Throughout Comras’ career, matching tenants with retail space has not always proven to be an easy proposition. He has grappled with issues related to merging contemporary retail with historic preservation in Miami Beach. “There’s a constant battle to reach a compromise, working together with the city to find a happy medium,” he said.
It took him several years to get the Apple lease deal approved. “I worked on three different buildings with Apple before I finally got the new location nailed down,” Comras said, noting that he had wrangled with the city of Miami Beach over the design of a building, “which nearly killed the deal,” and forced him to find a different site.
“Every deal has challenges,” Comras said. “It’s a matter of how you manage those challenges.”

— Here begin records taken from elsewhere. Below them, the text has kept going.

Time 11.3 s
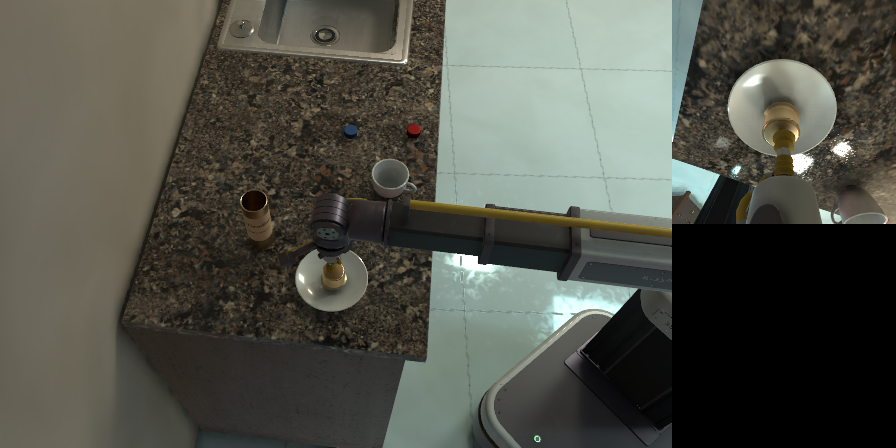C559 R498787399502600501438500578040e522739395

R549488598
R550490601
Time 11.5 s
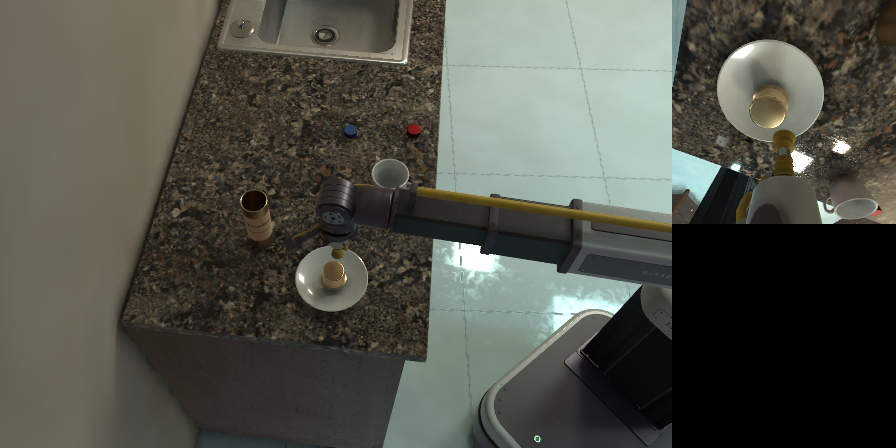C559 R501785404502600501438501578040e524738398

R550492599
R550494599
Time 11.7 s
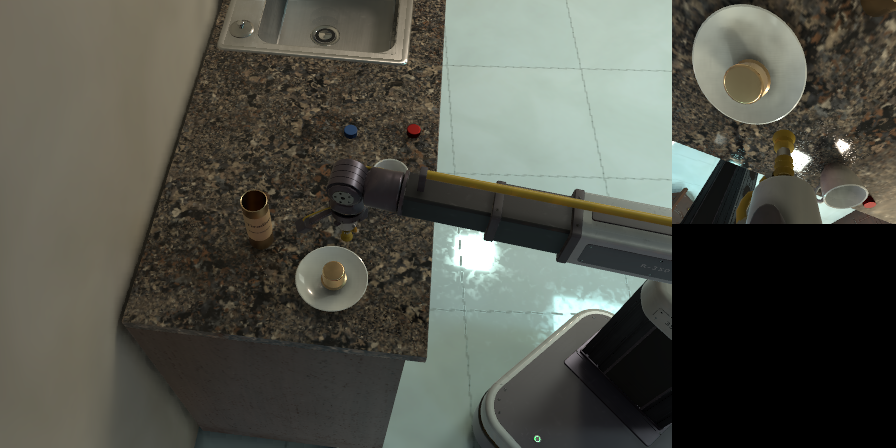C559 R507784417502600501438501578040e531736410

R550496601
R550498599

Even some who have litigated against him say they respect him, like Miami Beach landowner Sam Herzberg, who began buying property along Lincoln Road in the late 1990s, about the same time as Comras.
The Comras Company sued Herzberg’s firm in 2000 over the payment of a $65,000 commission for having secured Victoria’s Secret at 901 Lincoln Road, according to the complaint. But they settled the lawsuit “amicably” after a couple of years, said Herzberg, who owns the Sterling Building at 927 Lincoln as well as 901 Lincoln. “It hasn’t made any dent in our relationship,” he said. “We are still very, very, friendly.”
Even now, Comras continues to handle Herzberg’s leasing. “He is a great asset in the sense that he has contacts with all these big national retailers,” Herzberg noted, adding that Comras also has a knack for “fitting the right tenant in the right location.”
“Michael is a very bright, hard-working individual, and he deserves all the success he has,” Herzberg said.